Di balik pintu tertutup, serangkaian tuntutan dibuat dan tampaknya didorong oleh konsensus, termasuk pengakuan nyata terhadap penguasa militer yang baru.
Hingga saat ini, dokumen tersebut, Konsensus Lima Poin (5PC), sebagian besar masih berupa selembar kertas.
Urgensi dari kekuatan regional ini juga telah digantikan oleh sikap diam yang hanya berfungsi untuk menekankan kelambanan tindakan. Beberapa orang mungkin berpendapat bahwa hal ini tidak lazim bagi ASEAN.
Pihak lain mungkin menganggap kegagalan ASEAN untuk bertindak melawan kudeta di Thailand pada tahun 2014 sebagai preseden atas keadaan saat ini.
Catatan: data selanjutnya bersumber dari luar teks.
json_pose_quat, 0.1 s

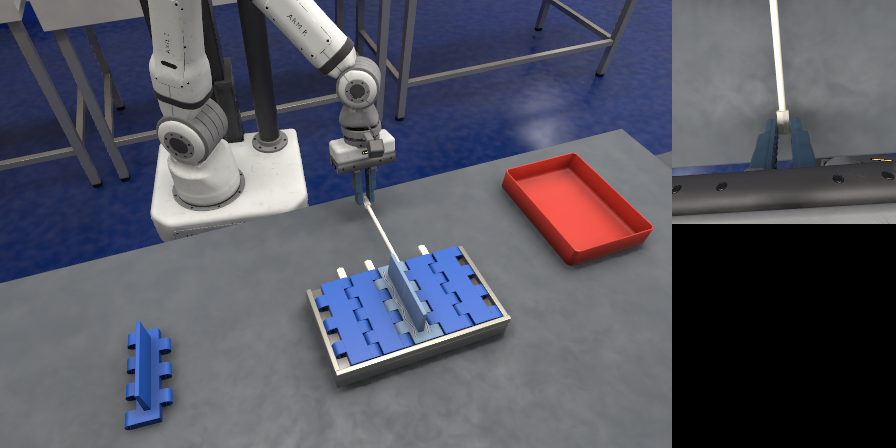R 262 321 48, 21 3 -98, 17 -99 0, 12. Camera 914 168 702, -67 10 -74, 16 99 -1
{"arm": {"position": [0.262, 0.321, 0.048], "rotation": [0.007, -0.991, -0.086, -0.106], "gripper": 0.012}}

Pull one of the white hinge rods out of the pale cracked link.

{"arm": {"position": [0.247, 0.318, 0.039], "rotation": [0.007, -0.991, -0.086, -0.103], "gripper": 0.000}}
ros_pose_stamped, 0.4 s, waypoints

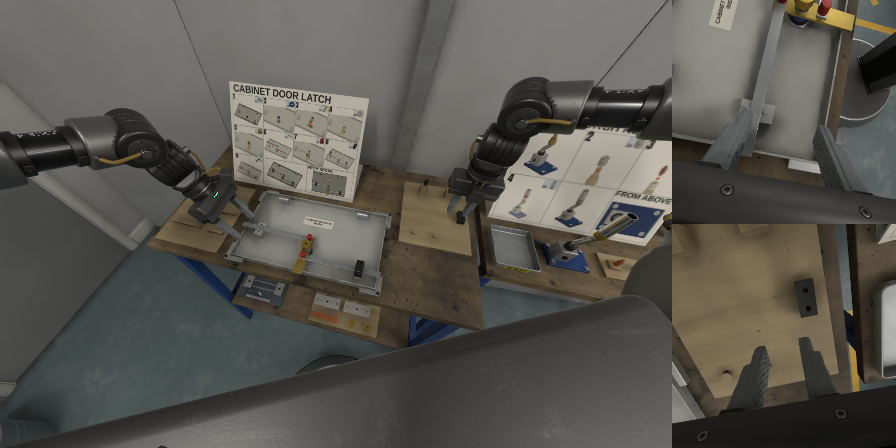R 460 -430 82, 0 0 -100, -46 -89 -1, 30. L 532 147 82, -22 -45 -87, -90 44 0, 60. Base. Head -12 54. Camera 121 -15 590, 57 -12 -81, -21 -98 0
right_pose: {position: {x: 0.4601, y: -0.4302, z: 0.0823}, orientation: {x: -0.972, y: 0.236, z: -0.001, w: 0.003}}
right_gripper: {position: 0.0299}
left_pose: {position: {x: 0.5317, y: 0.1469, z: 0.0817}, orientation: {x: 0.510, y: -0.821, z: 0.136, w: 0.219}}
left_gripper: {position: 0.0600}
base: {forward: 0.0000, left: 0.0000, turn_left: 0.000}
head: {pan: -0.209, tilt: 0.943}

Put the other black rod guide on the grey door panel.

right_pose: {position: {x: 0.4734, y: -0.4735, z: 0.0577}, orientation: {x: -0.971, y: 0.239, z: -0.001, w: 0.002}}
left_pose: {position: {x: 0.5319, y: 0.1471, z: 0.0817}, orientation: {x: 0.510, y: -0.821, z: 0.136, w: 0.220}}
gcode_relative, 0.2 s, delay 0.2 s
Sudah terlalu lama ASEAN mengabaikan gejolak kekerasan atas nama non-intervensi.
Sementara itu, penindasan rezim militer terhadap rakyat terus berlanjut, dan paranoia serta penolakan rezim militer terhadap upaya mewujudkan gencatan senjata semakin mengkhawatirkan.
Namun tidak ada kata terlambat untuk melakukan perubahan dan ASEAN dapat memanfaatkan perubahan yang terjadi saat ini.
Pengambilalihan kekuasaan oleh militer pada bulan Februari 2021 dan penangkapan para pemimpin terpilih, termasuk Suu Kyi, mungkin telah menyebabkan kemerosotan signifikan pada lembaga-lembaga hak asasi manusia dan demokrasi.
Tindakan junta mungkin telah menyebabkan penahanan ribuan orang, termasuk aktivis, jurnalis, dan anggota masyarakat sipil, serta memakan banyak korban jiwa.
Namun serangan udara baru-baru ini yang menargetkan lawan junta tentu saja terdengar seperti keputusasaan.
Menurut perkiraan bayangan Pemerintah Persatuan Nasional (NUG), setidaknya 30.000 tentara junta tewas dalam bentrokan dengan Pasukan Perlawanan Rakyat, kelompok etnis bersenjata, dan kelompok revolusioner lainnya sejak kudeta.
Jadi, meskipun ASEAN bekerja dengan tenang dan sebagian besar tangannya terikat, tenaga kerja di Myanmar telah berkembang secara signifikan.
Gerakan Pembangkangan Sipil (CDM) terus menentang kampanye kekerasan sistematis yang dilancarkan oleh penguasa militer dan sebagai hasilnya, gerakan ini menarik simpatisan bahkan dari kalangan angkatan bersenjata negara tersebut.
Sudah saatnya kita mendukung keinginan rakyat Myanmar dengan baik.
Oleh karena itu, meskipun ASEAN harus terus mendorong penyelesaian krisis ini secara damai, upayanya harus mencakup keterlibatan yang berarti dengan semua pemangku kepentingan selain junta.
Kita bisa yakin bahwa ini adalah cara yang benar karena kita tahu bahwa para pelaku kudeta di Myanmar sama sekali tidak peduli dengan ASEAN.
Oleh karena itu, upaya untuk mendorong dialog dan rekonsiliasi harus didukung oleh langkah-langkah diplomatik dan ekonomi yang kuat, termasuk penangguhan keanggotaan Myanmar di ASEAN hingga demokrasi pulih kembali.
ASEAN dan komunitas internasional harus meningkatkan upaya mereka untuk mengatasi situasi di Myanmar dan meminta pertanggungjawaban junta atas kejahatan yang mereka lakukan.
Menerapkan sanksi yang ditargetkan terhadap junta militer dan pendukungnya, serta memberikan bantuan kemanusiaan kepada mereka yang terkena dampak krisis, merupakan langkah penting untuk mencapai tujuan tersebut.
Penting agar masyarakat Myanmar tidak dilupakan di tengah krisis yang berkepanjangan ini. Mereka adalah korban utama kekerasan dan penindasan yang dilakukan junta, dan suara mereka harus didengar.
Komunitas internasional harus berdiri dalam solidaritas dengan mereka dan mendukung upaya mereka untuk memulihkan demokrasi dan menghormati hak asasi manusia.
Mereka berhak mendapatkan yang lebih baik, dan merupakan tanggung jawab kita semua untuk memastikan bahwa suara mereka didengar dan hak-hak mereka dilindungi, yang merupakan alasan pembentukan Komunitas ASEAN.